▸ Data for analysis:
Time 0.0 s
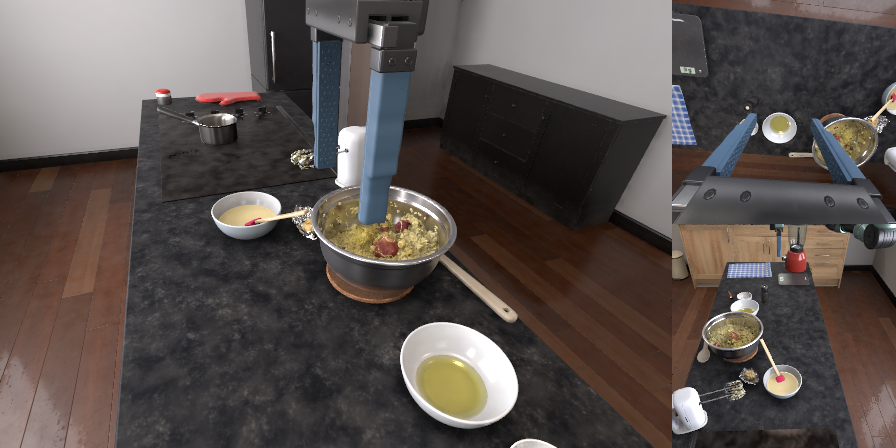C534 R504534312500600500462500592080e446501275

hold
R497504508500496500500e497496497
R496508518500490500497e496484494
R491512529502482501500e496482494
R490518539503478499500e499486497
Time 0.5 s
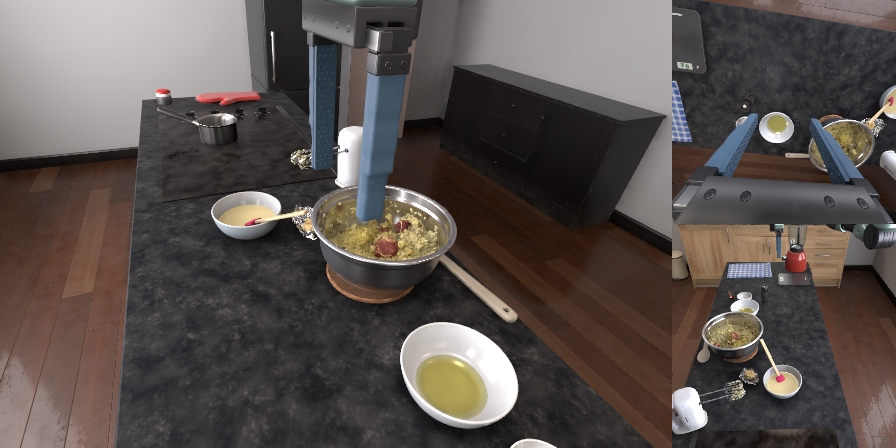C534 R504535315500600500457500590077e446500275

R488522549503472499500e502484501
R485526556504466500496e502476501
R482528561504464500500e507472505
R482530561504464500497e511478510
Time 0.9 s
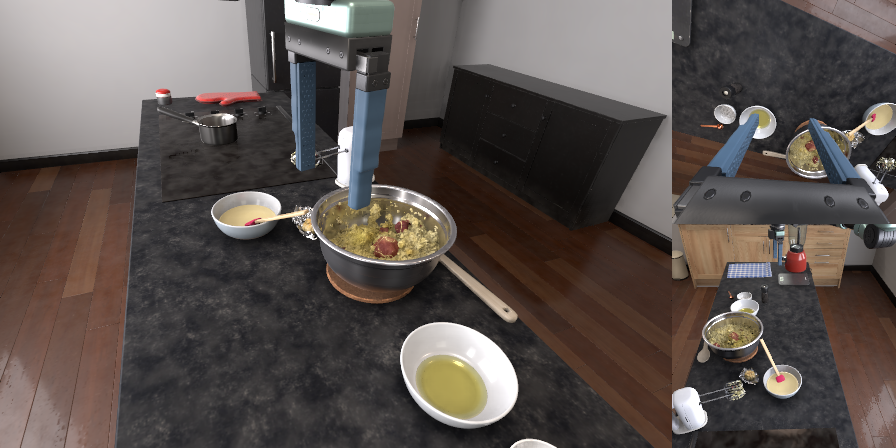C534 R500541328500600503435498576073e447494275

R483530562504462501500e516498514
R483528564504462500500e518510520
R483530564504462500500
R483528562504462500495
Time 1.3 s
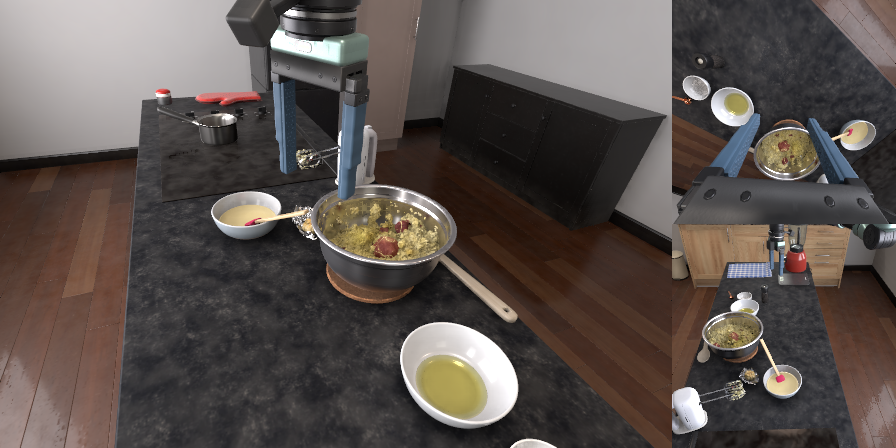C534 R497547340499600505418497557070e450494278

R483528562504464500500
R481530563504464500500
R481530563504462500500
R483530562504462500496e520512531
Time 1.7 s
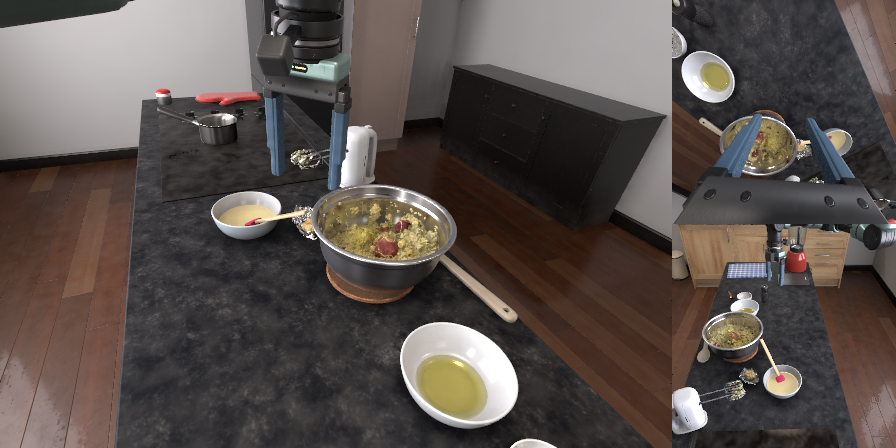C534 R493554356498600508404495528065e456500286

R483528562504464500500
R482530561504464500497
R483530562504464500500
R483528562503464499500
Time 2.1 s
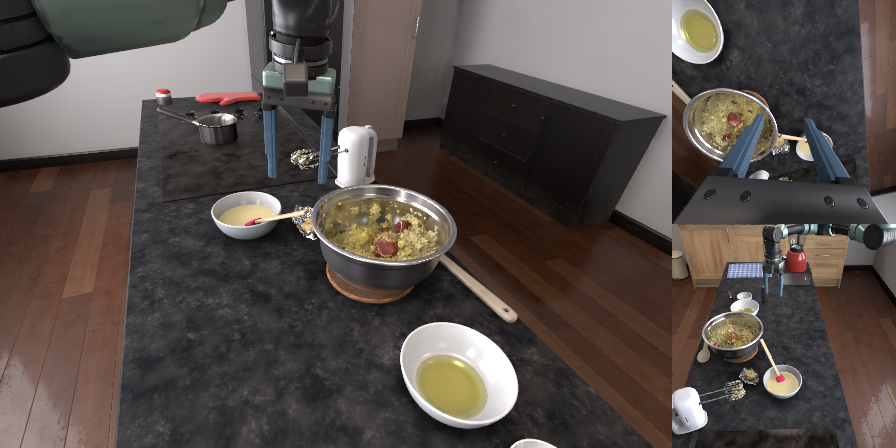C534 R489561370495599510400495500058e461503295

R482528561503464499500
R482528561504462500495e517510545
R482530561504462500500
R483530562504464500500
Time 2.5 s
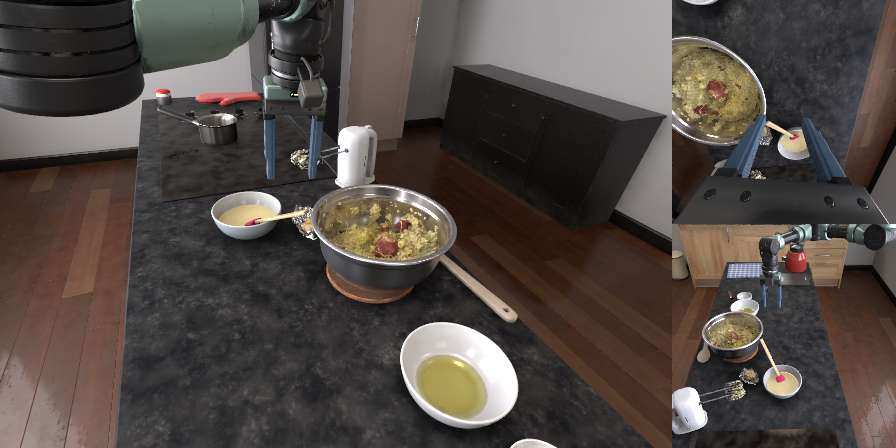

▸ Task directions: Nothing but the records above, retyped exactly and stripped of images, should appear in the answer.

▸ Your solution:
Time 0.0 s
C534 R504534312500600500462500592080e446501275

hold
R497504508500496500500e497496497
R496508518500490500497e496484494
R491512529502482501500e496482494
R490518539503478499500e499486497
Time 0.5 s
C534 R504535315500600500457500590077e446500275

R488522549503472499500e502484501
R485526556504466500496e502476501
R482528561504464500500e507472505
R482530561504464500497e511478510
Time 0.9 s
C534 R500541328500600503435498576073e447494275

R483530562504462501500e516498514
R483528564504462500500e518510520
R483530564504462500500
R483528562504462500495
Time 1.3 s
C534 R497547340499600505418497557070e450494278

R483528562504464500500
R481530563504464500500
R481530563504462500500
R483530562504462500496e520512531
Time 1.7 s
C534 R493554356498600508404495528065e456500286

R483528562504464500500
R482530561504464500497
R483530562504464500500
R483528562503464499500
Time 2.1 s
C534 R489561370495599510400495500058e461503295

R482528561503464499500
R482528561504462500495e517510545
R482530561504462500500
R483530562504464500500
Time 2.5 s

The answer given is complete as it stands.